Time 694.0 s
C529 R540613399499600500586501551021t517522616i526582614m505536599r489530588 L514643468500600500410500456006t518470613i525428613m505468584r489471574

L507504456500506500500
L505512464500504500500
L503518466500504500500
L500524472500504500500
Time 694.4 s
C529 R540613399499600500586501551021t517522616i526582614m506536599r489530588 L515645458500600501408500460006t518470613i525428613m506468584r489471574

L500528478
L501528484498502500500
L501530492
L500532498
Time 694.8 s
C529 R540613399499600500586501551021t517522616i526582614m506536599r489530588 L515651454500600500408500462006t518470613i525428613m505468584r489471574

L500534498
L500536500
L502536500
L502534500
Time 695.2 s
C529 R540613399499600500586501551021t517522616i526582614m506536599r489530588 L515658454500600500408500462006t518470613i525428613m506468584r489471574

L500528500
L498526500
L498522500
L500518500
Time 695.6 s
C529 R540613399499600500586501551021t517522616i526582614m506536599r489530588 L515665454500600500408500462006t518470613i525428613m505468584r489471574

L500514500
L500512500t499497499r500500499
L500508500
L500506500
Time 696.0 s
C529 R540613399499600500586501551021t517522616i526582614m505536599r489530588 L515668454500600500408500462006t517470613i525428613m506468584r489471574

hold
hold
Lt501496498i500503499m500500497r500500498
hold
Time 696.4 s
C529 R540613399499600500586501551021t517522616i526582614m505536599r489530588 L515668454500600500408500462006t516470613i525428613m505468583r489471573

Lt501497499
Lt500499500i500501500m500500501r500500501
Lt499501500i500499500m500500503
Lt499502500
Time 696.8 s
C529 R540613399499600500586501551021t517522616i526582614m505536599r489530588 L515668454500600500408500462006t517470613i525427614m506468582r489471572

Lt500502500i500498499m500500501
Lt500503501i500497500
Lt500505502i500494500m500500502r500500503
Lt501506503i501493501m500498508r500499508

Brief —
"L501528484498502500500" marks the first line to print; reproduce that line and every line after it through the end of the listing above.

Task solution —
L501528484498502500500
L501530492
L500532498
Time 694.8 s
C529 R540613399499600500586501551021t517522616i526582614m506536599r489530588 L515651454500600500408500462006t518470613i525428613m505468584r489471574

L500534498
L500536500
L502536500
L502534500
Time 695.2 s
C529 R540613399499600500586501551021t517522616i526582614m506536599r489530588 L515658454500600500408500462006t518470613i525428613m506468584r489471574

L500528500
L498526500
L498522500
L500518500
Time 695.6 s
C529 R540613399499600500586501551021t517522616i526582614m506536599r489530588 L515665454500600500408500462006t518470613i525428613m505468584r489471574

L500514500
L500512500t499497499r500500499
L500508500
L500506500
Time 696.0 s
C529 R540613399499600500586501551021t517522616i526582614m505536599r489530588 L515668454500600500408500462006t517470613i525428613m506468584r489471574

hold
hold
Lt501496498i500503499m500500497r500500498
hold
Time 696.4 s
C529 R540613399499600500586501551021t517522616i526582614m505536599r489530588 L515668454500600500408500462006t516470613i525428613m505468583r489471573

Lt501497499
Lt500499500i500501500m500500501r500500501
Lt499501500i500499500m500500503
Lt499502500
Time 696.8 s
C529 R540613399499600500586501551021t517522616i526582614m505536599r489530588 L515668454500600500408500462006t517470613i525427614m506468582r489471572

Lt500502500i500498499m500500501
Lt500503501i500497500
Lt500505502i500494500m500500502r500500503
Lt501506503i501493501m500498508r500499508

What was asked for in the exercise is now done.